Folha de S. Paulo


Suspender a Rússia significa punir centenas de esportistas limpos

Cena 1: Em um laboratório, o cientista analisa as amostras de sangue e urina. Se encontrasse um resultado positivo, ligava para o vice-ministro de Esportes e dizia o nome do atleta flagrado. Do outro lado da linha, ele respondia com apenas uma palavra: salva ou quarentena. Se a ordem fosse para salvar, o cientista falsificava os exames.

Cena 2: Nos Jogos de Inverno, o FSB (antiga KGB, polícia russa) constrói um prédio ao lado ao laboratório antidoping. As duas construções são ligadas apenas por um pequeno buraco. Durante a madrugada, o cientista passava pelo furo as amostras de urina de atletas que o ministério informava que haviam usado doping. Os policiais, do outro lado, retiravam uma amostra de urina limpa de uma geladeira e a colocavam no lugar daquela que estava contaminada.

Em qualquer filme essas cenas soariam exageradas, inverossímeis até. Mas são reais.
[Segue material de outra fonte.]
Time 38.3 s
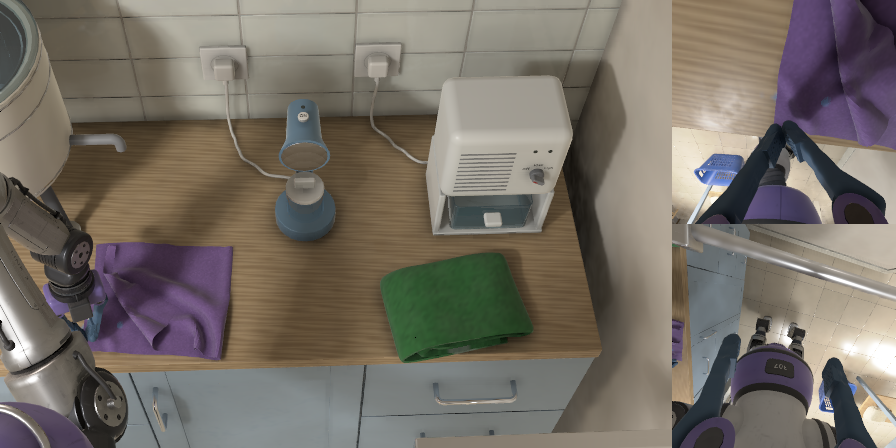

E o nível das tramoias criadas para acobertar o doping russo assusta.

O esquemafoi desmantelado graças a uma reportagem do "New York Times" sobre manipulações feitas pelo ex-diretor do laboratório antidoping dos Jogos de Inverno de Sochi-2014 que impulsionou uma investigação da Wada (Agência Mundial Antidoping). O trabalho feito pelo advogado canadense Richard McLaren mostra que foi criada uma metodologia para fazer casos positivos desaparecerem e transformou em negativos pelo menos 312 testes de 20 esportes. Tudo com apoio do governo.

Nos próximos dias, o Comitê Olímpico Internacional decidirá que medidas irá tomar. A sanção mais pesada seria banir a Rússia dos Jogos do Rio.

Nenhum atleta no país pisaria no Brasil.

O atletismo russo já está fora da Olimpíada, punido por um esquema de acobertamento de uso de doping.

Punições exemplares têm sido uma das bandeiras das autoridades que lutam contra o doping. Flagrar atletas e acompanhar o desenvolvimento das técnicas e substâncias dopantes tem sido cada vez mais difícil, então os casos descobertos são tratados com muito rigor. E cada vez mais há investimento em investigação, como as que levaram à descoberta dos dois esquemas russos.

A Rússia, principalmente diante do envolvimento de seu governo no caso, merece ser banida, perder todo o prestígio e todo o dinheiro que ganharia com o sucesso de seus atletas.

Mas suspender o país significa também punir dezenas, centenas de esportistas limpos e de profissionais que dedicaram anos para atingir o ápice de suas carreiras, pessoas que precisam e merecem estar nos Jogos.
A Olimpíada só acontece a cada quatro anos. Para muitos, a competição no Rio seria uma chance única de ganhar uma medalha ou simplesmente de participar.

O esporte já viveu casos célebres de decisões políticas que afetaram atletas. Nos Jogos de Moscou-1980, os EUA boicotaram o evento na então União Soviética. Quatro anos depois, os soviéticos deram o troco. Politicamente, fazia sentido para seus governos, enfraquecia o evento do "inimigo", mostrava força. Mas deixou também uma legião de atletas que viram seus sonhos frustrados.

E então, vale mesmo a pena punir inocentes?